3.4       De huisarts heeft op 18 februari 2015 een visite gebracht aan de moeder van klaagster, hierna patiënte. Zij deed dit naar aanleiding van het telefonisch contact dat de vaste huisarts van patiënte een dag eerder met patiënte had gehad. Gelet op hetgeen in de stukken, waaronder het huisartsenjournaal, staat vermeld en ter terechtzitting in beroep is besproken gaf de toestand van patiënte op 18 februari 2015 geen directe reden tot zorg. De huisarts beoordeelde patiënte als “niet ziek” en “alert”, en ook de gemeten waarden gaven geen aanleiding tot ongerustheid. De huisarts was op basis van haar onderzoek van patiënte de verwachting toegedaan dat patiënte de volgende dag (verder) op zou knappen. Gelet op hetgeen de huisarts over de toestand van patiënte op 18 februari 2015 heeft verklaard in combinatie met hetgeen door haar over het consult in het huisartsenjournaal is genoteerd beoordeelt het Centraal Tuchtcollege die verwachting als verdedigbaar. De door de huisarts achtergelaten instructie aan de verzorging om de volgende dag telefonisch contact op te nemen met de eigen huisarts van patiënte teneinde de waarden van de tensie en de pols door te geven past bij het door de huisarts gevoerde beleid en is zorgvuldig te noemen.

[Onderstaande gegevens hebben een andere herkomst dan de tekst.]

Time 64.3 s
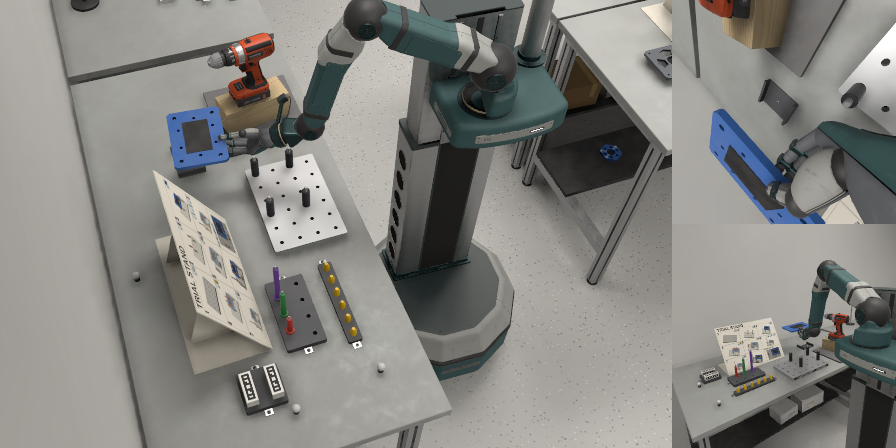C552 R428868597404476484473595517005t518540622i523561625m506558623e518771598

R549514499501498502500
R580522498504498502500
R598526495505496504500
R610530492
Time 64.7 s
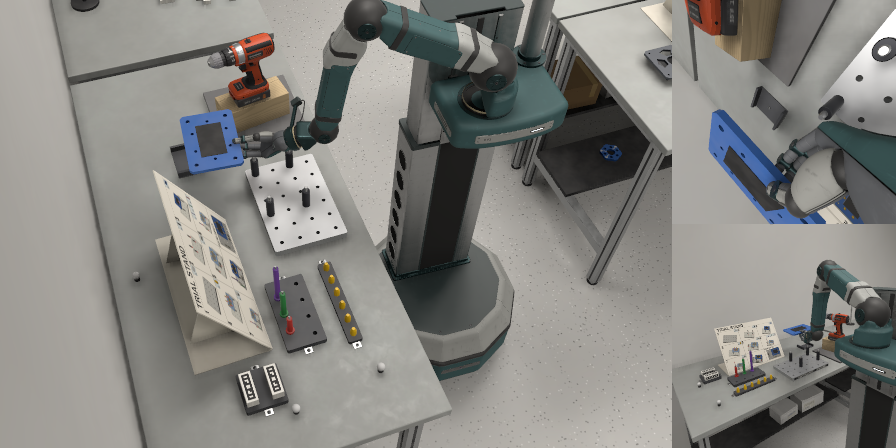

3.5       Ook voor het overige heeft de behandeling van de zaak in beroep het Centraal Tuchtcollege geen aanleiding gegeven tot de vaststelling van andere feiten of tot andere beschouwingen en beslissingen dan die van het Regionaal Tuchtcollege in eerste aanleg. Dit betekent dat het beroep moet worden verworpen.

4.         Beslissing

Het Centraal Tuchtcollege voor de Gezondheidszorg:

verwerpt het beroep.

Deze beslissing is gegeven door: mr. C.H.M. van Altena, voorzitter,

mr. E.F. Lagerwerf-Vergunst en mr. Y.A.J.M. van Kuijck, leden-juristen en

drs. M. van Bergeijk en dr. W. de Ruijter, leden-beroepsgenoten en

mr. M.D. Barendrecht-Deelen, secretaris, en uitgesproken ter openbare terechtzitting van

6 april 2017.                 Voorzitter   w.g.                     Secretaris   w.g.